Furthermore, the research aims to make the mechanisms protect user privacy and be robust against manipulation or adversarial use. As a further opportunity, assuming the battery in vehicles (and in-home batteries like Tesla’s PowerWall permit) can potentially even become a distributed energy storage device for the utility in times of real high stress, with cash flow as incentive to end-users. Clearly, designing these mechanisms needs to factor in end-user’s driving and charging patterns, current and predictive grid load, and locations and charging rate of nearby charging devices.

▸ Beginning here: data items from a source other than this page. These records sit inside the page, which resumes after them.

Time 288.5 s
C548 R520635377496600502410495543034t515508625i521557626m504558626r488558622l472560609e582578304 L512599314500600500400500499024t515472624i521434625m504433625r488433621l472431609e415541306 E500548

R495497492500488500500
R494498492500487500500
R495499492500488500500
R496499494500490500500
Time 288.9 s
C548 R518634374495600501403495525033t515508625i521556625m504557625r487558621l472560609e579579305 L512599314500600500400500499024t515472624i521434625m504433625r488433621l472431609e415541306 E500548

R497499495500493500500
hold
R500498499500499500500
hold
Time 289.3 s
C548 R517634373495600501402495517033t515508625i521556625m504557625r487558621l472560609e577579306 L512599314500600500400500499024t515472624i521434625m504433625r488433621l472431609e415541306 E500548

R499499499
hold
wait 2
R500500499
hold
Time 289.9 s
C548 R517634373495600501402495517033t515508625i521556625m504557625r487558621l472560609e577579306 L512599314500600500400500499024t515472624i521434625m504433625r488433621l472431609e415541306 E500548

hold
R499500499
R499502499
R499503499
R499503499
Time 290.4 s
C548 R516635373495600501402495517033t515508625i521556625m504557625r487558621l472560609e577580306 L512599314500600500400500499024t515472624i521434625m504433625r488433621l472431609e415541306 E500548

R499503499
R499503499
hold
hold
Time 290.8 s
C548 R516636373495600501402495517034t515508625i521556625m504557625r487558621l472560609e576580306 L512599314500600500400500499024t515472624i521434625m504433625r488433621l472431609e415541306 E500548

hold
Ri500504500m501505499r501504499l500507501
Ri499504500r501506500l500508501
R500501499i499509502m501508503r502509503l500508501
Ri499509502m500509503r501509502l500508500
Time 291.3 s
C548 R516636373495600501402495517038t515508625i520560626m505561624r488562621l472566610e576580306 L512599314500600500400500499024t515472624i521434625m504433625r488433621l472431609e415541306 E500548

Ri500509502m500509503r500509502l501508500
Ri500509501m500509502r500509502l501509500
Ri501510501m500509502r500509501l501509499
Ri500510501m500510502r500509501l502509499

The research objectives are as follows:
- Establish a multi-stage security-constrained framework to address uncertainties in EV behaviors; and maintain safety of the grid;
- Compile and preprocess available datasets from multiple sources related to EV charging and grid behaviors;
- Establish accurate statistical forecast models of EV charging and renewable energy generation
- Apply data mining techniques to the preprocessed datasets to help define charging models;
- Develop mechanism designs and algorithms to guide EVs’ charging/discharging behaviors under high penetration of renewable energy leveraging the model from the previous step. Ideally, mechanism should optimize the combination of perceived benefit to end-users (e.g., lower the weighted sum of charging costs, charging times, inconvenience due to unavailability of the car when it is charging), while ensuring the stability of the grid with a desired threshold of probability.
- Evaluate the mechanisms from the perspective of data that would need to be gathered and to the extent that the users’ privacy can be protected by anonymization or randomization;
- Implement a proof-of-concept testbed for evaluating the mechanisms and measuring their effectiveness.